Do you have any more insights that could be of help here? When executing the same code in TX2 baremetal these steps complete instantly, and my containers have access to a full CPU and 3Gi of RAM, so I don’t think resources are the actual bottleneck here?

@dr3dd Try to install Tensorflow from this repo, https://github.com/NVIDIA-Jetson/tf_to_trt_image_classification/tree/master#install this is not creating those freezing issues. I don’t know why this is keep on happening, but this is happening in almost all of these .whl files available in most of the repos.
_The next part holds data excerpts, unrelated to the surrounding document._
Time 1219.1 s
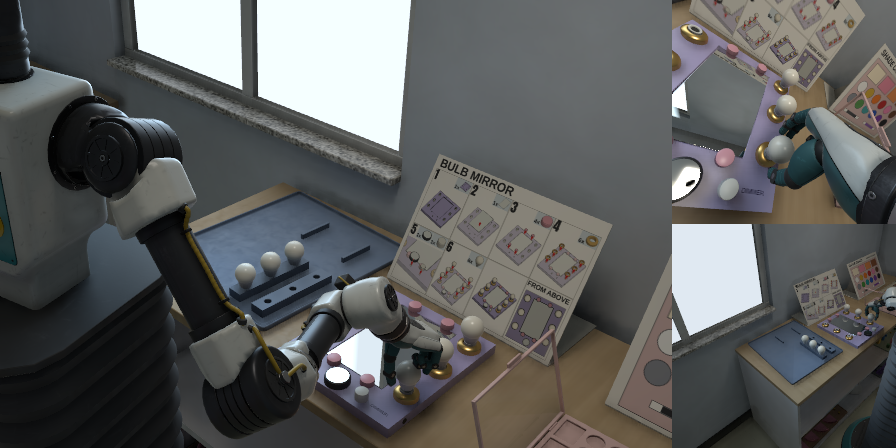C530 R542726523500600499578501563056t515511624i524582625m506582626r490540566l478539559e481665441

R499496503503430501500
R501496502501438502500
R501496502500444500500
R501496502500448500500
The link you provided seems to provide a rather old Tensorflow 1.5 wheel file. Do you happen to know if there’s a 1.8 wheel file that doesn’t cause this lag? Or, how was that 1.5 wheel file built? I don’t mind building it myself :) Thanks!

Hello!! @dr3dd,

I am not sure how they have built the wheel file, I would suggest you to build your own tensorflow wheel file using bazel build, try to look over their website under the section installing from sources.

Hi all, just an update on the topic. I compiled the wheel myself (for Tensorflow 1.8) without TensorRT support (as I was not really using it) and with GDR and VERBS support and I got rid of the delay. You can grab it from here.
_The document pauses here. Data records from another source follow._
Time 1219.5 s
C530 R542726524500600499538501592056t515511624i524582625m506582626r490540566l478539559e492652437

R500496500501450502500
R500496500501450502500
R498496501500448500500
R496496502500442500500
All .whl files that I’ve found accross the Internet had TensorRT support enabled. Might this be the key difference and the cause of the delay? Would that make sense?

Thanks for your kind update @dr3dd. I would like to know one thing regd this whl file. What is the advantage of building Tensorflow with TensorRT support?.

@saikishor, I’m not a deep learning expert but using TensorRT for inference generates some optimizations for Nvidia GPUs. See this for more information.

@dr3dd. Thanks for the info and the link. I am looking for such information.